The FCC released draft versions of two broadcast NPRMs slotted for its May meeting, plus a wireless item. The draft on FM translator interference proposes allowing translators to relocate freely with minor modification applications and a six-complaint minimum to bump a translator from its signal, as expected (see 1804180068). The other media NPRM concerns eliminating a rule requiring the physical display of broadcast licenses. The agency also released a draft NPRM seeking comment on allowing more flexible use in the 2.5 GHz band.
A court consolidated challenges to FCC Lifeline tribal limits and set a briefing schedule. The National Lifeline Association and resellers filed a January petition (in Pacer) seeking relief from the commission's late 2017 order, which restricted enhanced Tribal Lifeline USF support by targeting it to "facilities-based" service and newly defined "rural" areas (see 1801290020). The U.S. Court of Appeals for the D.C. Circuit had established a briefing schedule for that case, but this week it granted (in Pacer) a motion to consolidate the case with Crow Creek Sioux Tribe's March petition (in Pacer). Crow Creek challenges the same decisions and alleges "the commission did not meaningfully consult with Tribal authorities about the impact of these changes on native communities as required by law." Both petitioner opening briefs are now due May 9, the government's response brief June 25 and petitioner reply briefs July 16 in National Lifeline Association v. FCC, No. 18-1026, consolidated.

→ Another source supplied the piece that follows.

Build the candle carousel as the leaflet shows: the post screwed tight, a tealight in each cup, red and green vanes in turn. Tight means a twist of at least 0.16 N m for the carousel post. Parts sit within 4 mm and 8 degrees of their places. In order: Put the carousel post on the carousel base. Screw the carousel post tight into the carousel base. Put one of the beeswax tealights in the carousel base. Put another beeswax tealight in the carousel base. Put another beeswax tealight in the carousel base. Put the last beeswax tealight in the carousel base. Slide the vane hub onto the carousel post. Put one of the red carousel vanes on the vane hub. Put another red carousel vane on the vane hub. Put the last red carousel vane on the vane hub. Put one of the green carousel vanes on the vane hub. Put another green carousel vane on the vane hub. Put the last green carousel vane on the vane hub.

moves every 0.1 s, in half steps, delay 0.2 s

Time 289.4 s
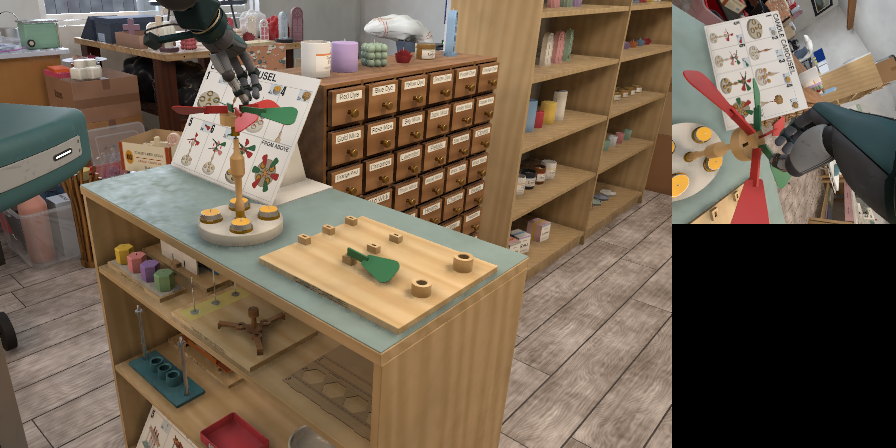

Disney's proposed buy of Fox's nonbroadcast assets got a DOJ second request for information March 5, the companies said in a draft proxy vote filing to the SEC Wednesday. The companies said Disney might have to pay a termination fee of $2.5 billion if the deal isn't consummated because it doesn't receive regulatory approvals or is blocked on antitrust grounds. They said completion is conditioned on FCC consent "if required," plus regulatory approvals from the EU, Australia, Brazil, Canada, China, India, Israel, Japan, Mexico, the Russian Federation, South Africa, South Korea, Taiwan, Turkey and the U.K. "if required." The deal would boost the buyer's ability to do direct-to-consumer (DTC) offerings and its IP portfolio and output capability, Disney's board said. The board said the transaction would speed up its DTC strategy via Fox's content and capabilities and as a result of having a controlling stake in Hulu. Disney said Fox received an unsolicited offer from an unnamed second company after news of Disney/Fox deal broke in November, but Fox's board decided a deal with that company posed "a qualitatively higher level of regulatory risk, including the possibility of an outright prohibition, than such a transaction with Disney." Disney/Fox is seen facing an uncertain reception from DOJ but the FCC likely won't play a role (see 1712130010). Comcast bid for Sky, which 21st Century Fox owns much of, and the cable operator has been named as a possible buyer of all of Fox (see 1802270011).